Provenance: PR #626 (Go signctl) + PR #613 (Node verifier). Real byte-match was confirmed during Wave 7 — 295 bytes, identical SHA-256.
Frame 7 — The operator's day¶
Section tag: 07 / 07 · IN THE PRODUCT
Title (display): The trust posture is not a separate product.
Body line: Seven cards on one admin page. Operator sees it. Auditor sees it. Same view.

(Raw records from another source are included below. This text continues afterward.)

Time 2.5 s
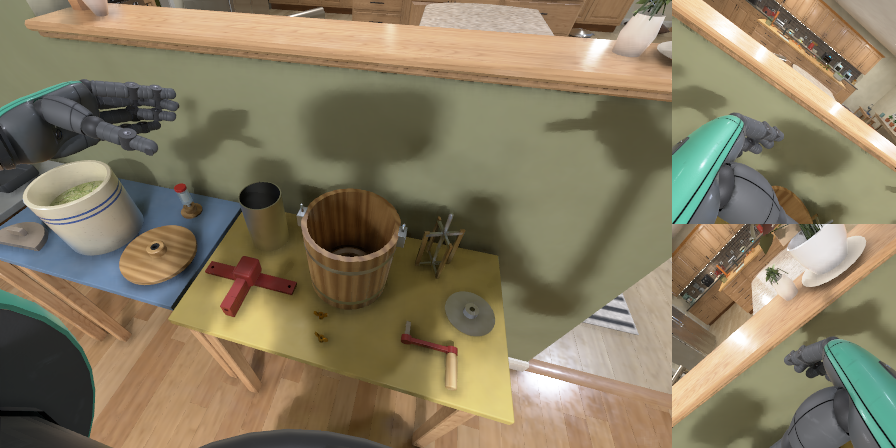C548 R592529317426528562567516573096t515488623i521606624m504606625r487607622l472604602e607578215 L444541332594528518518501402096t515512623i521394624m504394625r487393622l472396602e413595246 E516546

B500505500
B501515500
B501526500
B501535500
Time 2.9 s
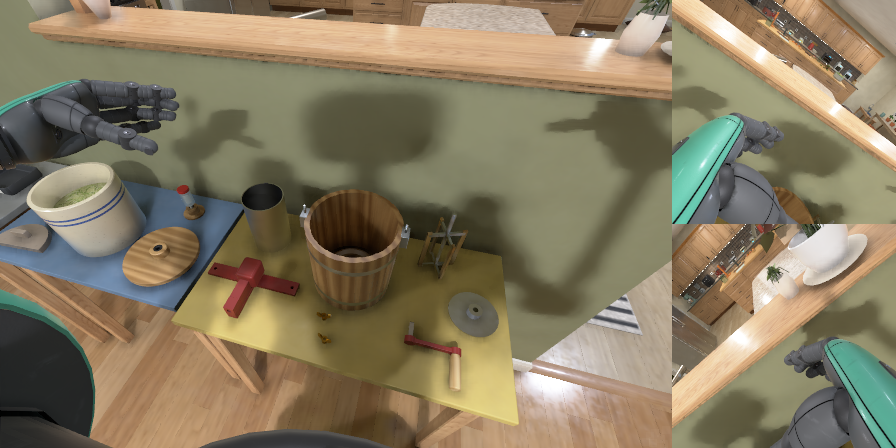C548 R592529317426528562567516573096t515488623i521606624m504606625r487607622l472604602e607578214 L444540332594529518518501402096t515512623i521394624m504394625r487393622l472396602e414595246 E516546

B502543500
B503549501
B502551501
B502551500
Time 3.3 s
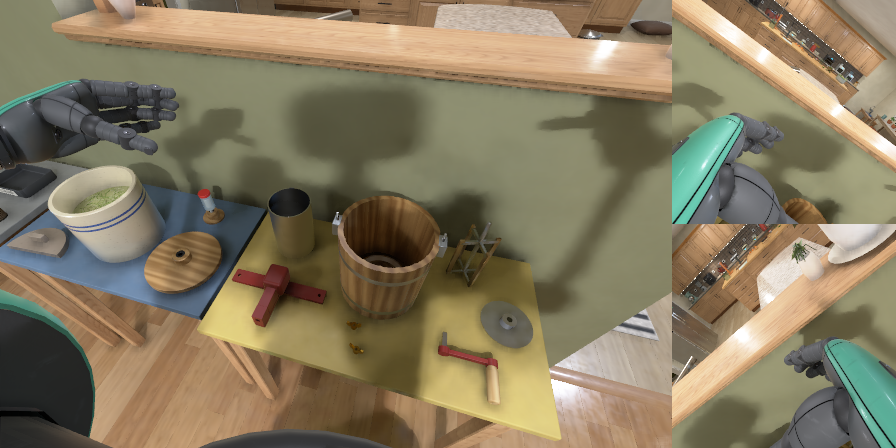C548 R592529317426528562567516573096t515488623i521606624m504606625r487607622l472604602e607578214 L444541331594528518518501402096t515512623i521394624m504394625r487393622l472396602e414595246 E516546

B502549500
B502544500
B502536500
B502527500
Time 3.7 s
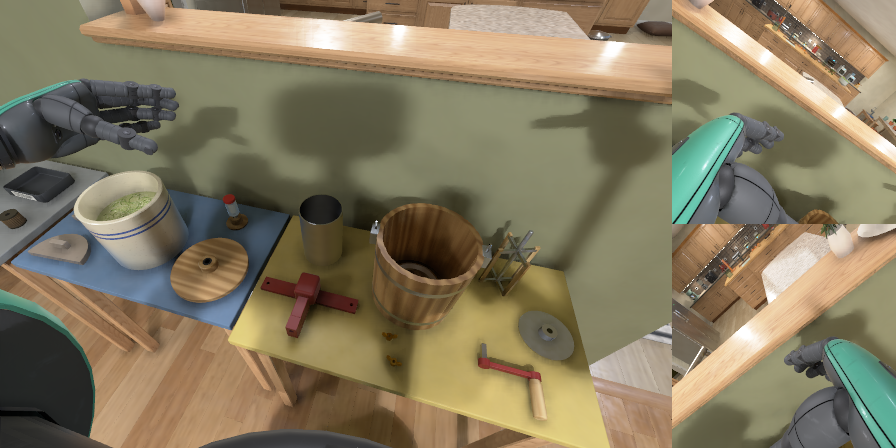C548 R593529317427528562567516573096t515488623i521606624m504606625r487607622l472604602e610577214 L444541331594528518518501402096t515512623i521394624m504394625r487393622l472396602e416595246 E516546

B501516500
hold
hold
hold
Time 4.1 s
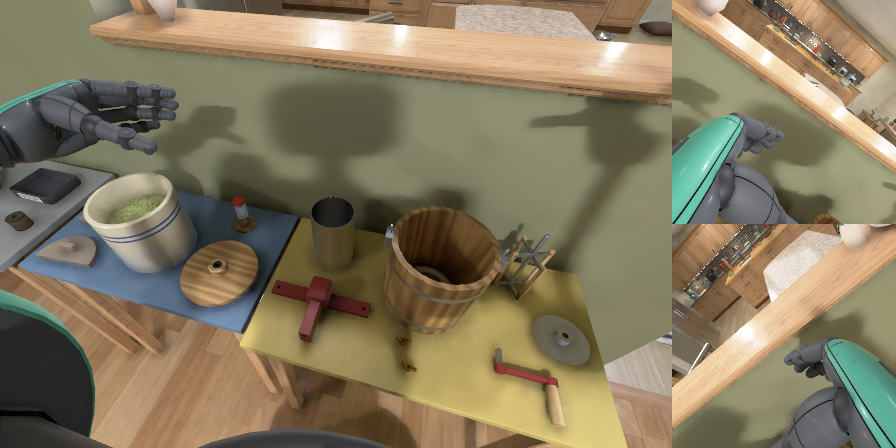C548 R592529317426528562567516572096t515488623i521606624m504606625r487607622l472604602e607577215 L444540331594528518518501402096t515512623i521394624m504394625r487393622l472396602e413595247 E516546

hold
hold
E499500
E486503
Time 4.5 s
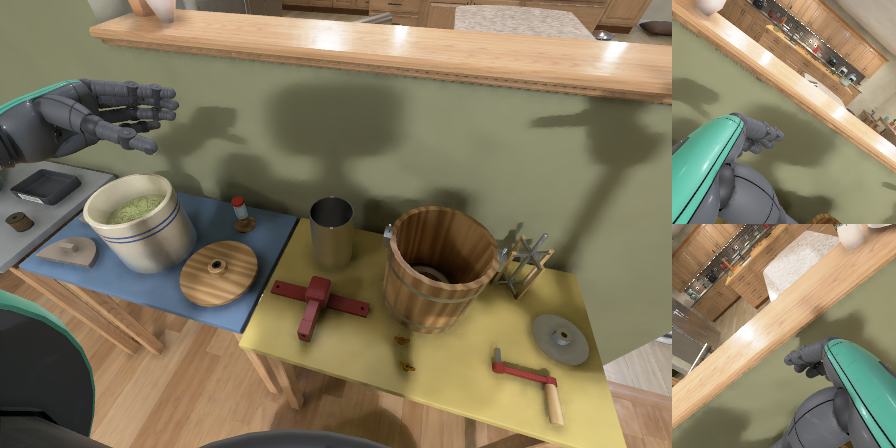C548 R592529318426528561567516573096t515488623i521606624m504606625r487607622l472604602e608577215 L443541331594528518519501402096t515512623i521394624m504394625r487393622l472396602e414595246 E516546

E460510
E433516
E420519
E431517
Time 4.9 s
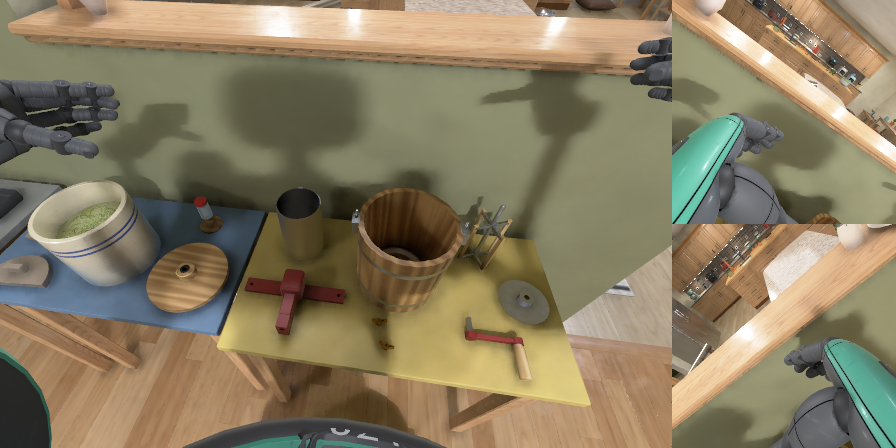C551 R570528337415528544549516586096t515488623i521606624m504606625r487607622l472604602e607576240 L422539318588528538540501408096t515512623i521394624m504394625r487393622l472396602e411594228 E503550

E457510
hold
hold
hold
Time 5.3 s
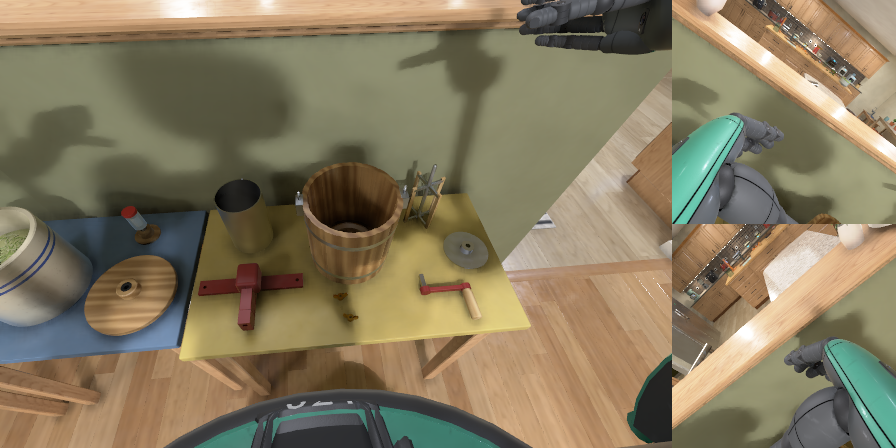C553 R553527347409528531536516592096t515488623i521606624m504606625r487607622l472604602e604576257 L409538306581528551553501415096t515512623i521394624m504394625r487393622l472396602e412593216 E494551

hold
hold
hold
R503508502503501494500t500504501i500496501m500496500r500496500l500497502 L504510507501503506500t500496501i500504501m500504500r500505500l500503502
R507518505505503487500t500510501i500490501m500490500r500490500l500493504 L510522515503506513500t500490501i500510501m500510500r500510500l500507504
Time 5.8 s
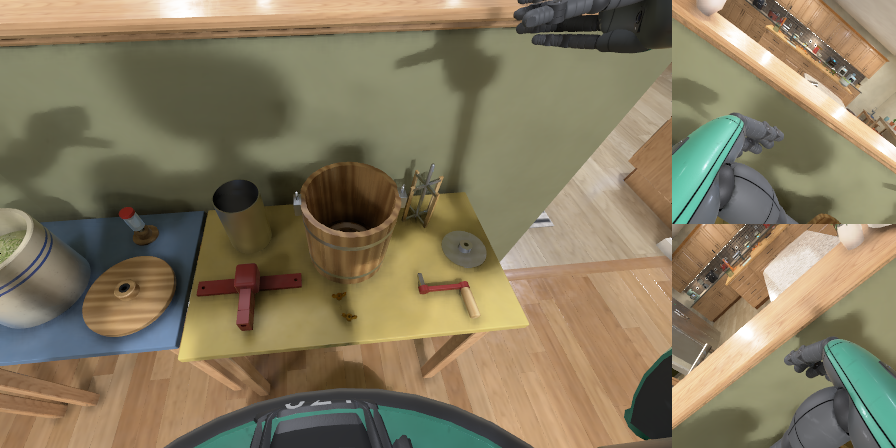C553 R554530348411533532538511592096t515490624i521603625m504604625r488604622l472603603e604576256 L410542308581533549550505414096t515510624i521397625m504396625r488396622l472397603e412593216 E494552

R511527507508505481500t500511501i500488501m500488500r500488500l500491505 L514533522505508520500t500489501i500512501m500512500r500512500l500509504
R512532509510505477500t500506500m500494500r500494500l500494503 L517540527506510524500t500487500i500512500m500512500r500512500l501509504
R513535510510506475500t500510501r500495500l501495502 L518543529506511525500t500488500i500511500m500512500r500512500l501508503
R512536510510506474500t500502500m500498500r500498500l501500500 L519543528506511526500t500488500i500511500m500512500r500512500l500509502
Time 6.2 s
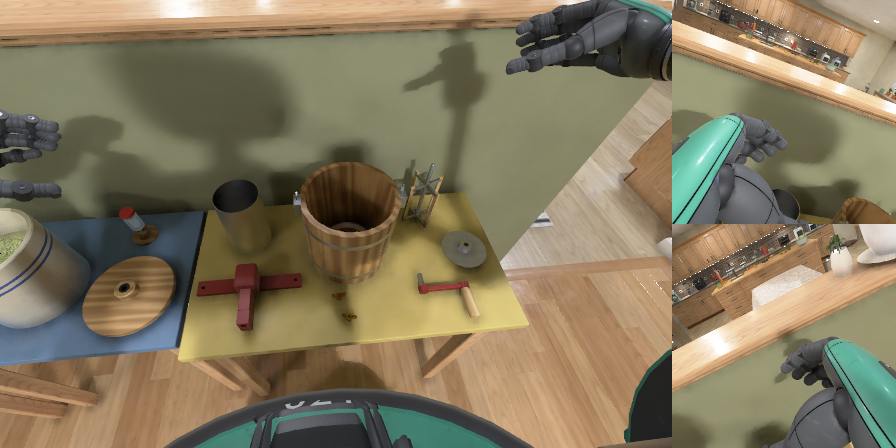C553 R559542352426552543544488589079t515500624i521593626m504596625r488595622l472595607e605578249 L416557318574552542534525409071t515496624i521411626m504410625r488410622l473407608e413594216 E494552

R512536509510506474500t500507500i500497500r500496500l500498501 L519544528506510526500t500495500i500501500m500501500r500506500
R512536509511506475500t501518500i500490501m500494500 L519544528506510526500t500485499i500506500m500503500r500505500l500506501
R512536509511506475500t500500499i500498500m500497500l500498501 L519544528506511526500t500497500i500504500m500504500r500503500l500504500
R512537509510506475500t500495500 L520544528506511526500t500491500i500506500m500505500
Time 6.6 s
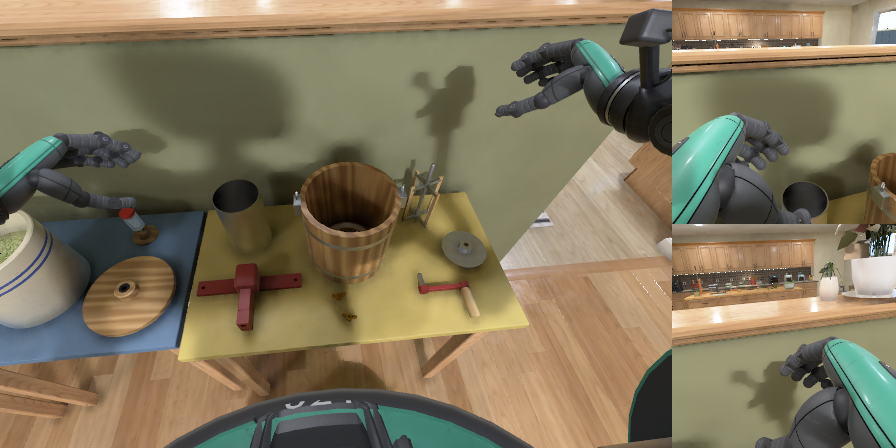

Visual: A stylised dashboard mockup. Dark navy frame. Inside the frame, a 2-column × 4-row grid of card mockups (one cell empty for breathing room). Each card stub shows:
- card title in display small
- one mock metric in mono
- hairline border in cyan
- microtype MOCKUP at extreme top-right corner of the frame
┌─────────────────────────────────────────────┐
│ CC status Tier policy │
│ Trusted 19 modules classified │
│ │
│ License summary Envelope import │
│ Valid · 4d remaining (form fields) │
│ │
│ Sealed audit replay DLP egress │
│ Chain OK · 12,847 0 incidents 24h │
│ │
│ Admission audit │
│ Mode: ENFORCE · 0 denials │
└─────────────────────────────────────────────┘ MOCKUP
Speaker notes: "Same page. The operator launches a test plan from here. The auditor opens the same URL and validates the chain from here. We did not build a separate compliance view. The compliance view IS the operator view. That is the brand argument extended into the security argument."
Provenance: dashboard/src/app/admin/ztp-prem/page.tsx — renders all 7 cards listed; each card has its own source file in dashboard/src/components/. The mockup must match real card titles 1:1.
Reel-closing convention¶
After Frame 7 the deck transitions out of the security reel via a single
chapter-break slide carrying nothing but the mono section tag END ·
SECURITY POSTURE at the bottom-left of the canvas. The next reel begins
on the following slide; the chapter-break is the held frame that lets
the audience exhale.
What this spec deliberately omits¶
- Pricing. The security reel does not mention price. Pricing is a separate reel; mixing the two dilutes both arguments.
- Customer logos. No logos in the security reel. The argument is architectural, not social-proof-driven.
- Roadmap dates. No quarters / years / version numbers other than
the two
◐markers in Frame 5 that disclose roadmap items. Dates invite scrutiny on calendar slip; the security reel earns authority through what ships today, not what ships in Q3. - Code excerpts beyond Frame 6. Frame 6 is the only place code appears in the security reel. Showing more code would lower the rhetorical register — the deck is for executives reading at altitude, not engineers reading at the keyboard.
How to fact-check before delivery¶
Each Frame's Provenance line points to a code file or memo. Before
the pitch, run:
git log --oneline -1 -- dashboard/src/components/SealedAuditReplayCard.tsx
git log --oneline -1 -- pkg/ztp-prem-signctl/canonical.go
git log --oneline -1 -- dashboard/src/lib/license/utxo.ts
— confirms the asset still exists at the cited path and surfaces the most recent commit (so the speaker can answer "when did this ship" without leaving the room). If any path no longer exists, the relevant Frame's body line must be rewritten before that pitch.